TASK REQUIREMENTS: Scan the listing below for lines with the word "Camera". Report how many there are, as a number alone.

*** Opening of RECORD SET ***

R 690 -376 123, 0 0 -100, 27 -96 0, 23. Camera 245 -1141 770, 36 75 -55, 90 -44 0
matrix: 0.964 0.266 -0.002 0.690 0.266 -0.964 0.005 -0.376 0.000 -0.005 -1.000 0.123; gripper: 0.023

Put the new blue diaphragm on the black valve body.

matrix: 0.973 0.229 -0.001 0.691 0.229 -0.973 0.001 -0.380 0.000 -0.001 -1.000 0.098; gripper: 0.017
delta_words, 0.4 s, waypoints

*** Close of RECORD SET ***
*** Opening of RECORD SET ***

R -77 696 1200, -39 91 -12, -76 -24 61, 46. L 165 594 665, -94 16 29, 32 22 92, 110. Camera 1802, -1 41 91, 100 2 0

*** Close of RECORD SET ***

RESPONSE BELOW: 2